Toutes ces réactions produisent de l’eau et conduisent à une plus grande densité de réticulation. Durant la seconde phase, une dégradation des ponts méthylènes entre les phénols est généralement rapportée [26][15]. Plusieurs mécanismes ont été proposés. D’une part, une auto-oxydation a été proposée, conduisant à la formation de fonctions intermédiaires de type aldéhydes et acides carboxyliques [15]. L’oxydation des ponts méthylènes conduisant à la formation de structure de type benzophénone a également été proposée [15]. Ces dégradations conduisent à la libération de benzène, phénol, crésol et dérivés, de CO/CO2 et d’eau

[15]. Un autre mécanisme proposé, sur la base d’analyses par RMN de résidus pyrolysés à 450 °C qui ne montre pas la présence de carbonyles, consiste en la simple décomposition thermique des ponts méthylènes en fonction méthyle et phénol ou dérivés libres.

Dans la dernière phase, au-delà de 500°C, du dioxyde de carbone, du méthane, du benzène, du toluène, du phénol et dérivés sont libérés [10]. Des structures polycycliques apparaissent également [15], résultant de la déshydrations des phénols et de leur condensation. En atmosphère inerte, des taux de résidu solide à 800 °C très important sont observés, allant de 40 % à plus de 70 % [18][14][15][23]. Cela est dû à cette dernière phase où des structures stables en température sont formées.

Plusieurs facteurs influent sur la stabilité thermique des phénoplastes [26][15][14]. La principale cause est liée au taux de réticulation initial.
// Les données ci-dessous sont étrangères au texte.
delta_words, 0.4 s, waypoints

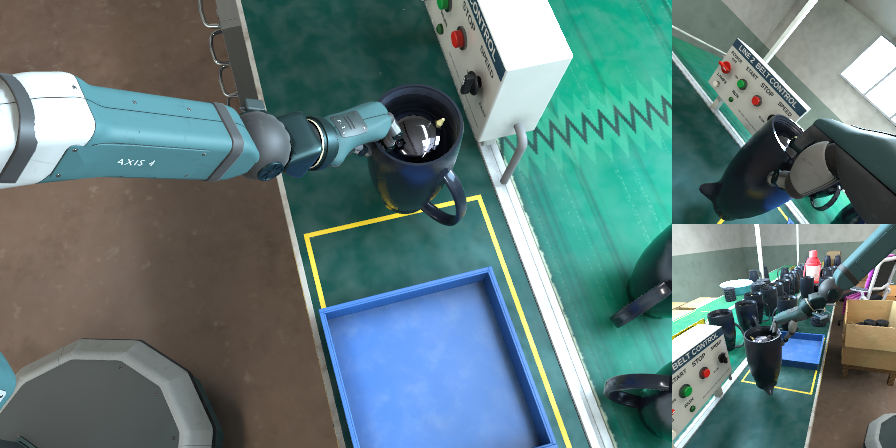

Lors de la première phase, une perte en masse moins importante est observée dans les résines fortement réticulées (Figure 11).

Figure 11 : Perte en masse (gauche) et dérivé de la perte en masse (droite) de résines novolaques durcies avec différents taux de HMTA (NPR-5 : 5% HMTA, NPR-10 : 10% HMTA, NPR-15 : 15% HMTA, NPR-

20 : 20% HMTA) [26]

La quantité de réactifs étant plus faible et la densité de réticulation déjà importante, moins de réactions supplémentaires peuvent avoir lieu. Une plus grande stabilité est également observée dans les phases suivantes pour les résines fortement réticulées. Le taux de résidu solide augmente également avec le degré de réticulation. Ce taux de charbonnement (char) plus important est généralement recherché car il est associé à un meilleur comportement au feu [27]. Il témoigne de la plus faible émission de produits volatils combustibles (benzène, phénol) et de la formation de structure inerte en température pouvant potentiellement protéger le matériau.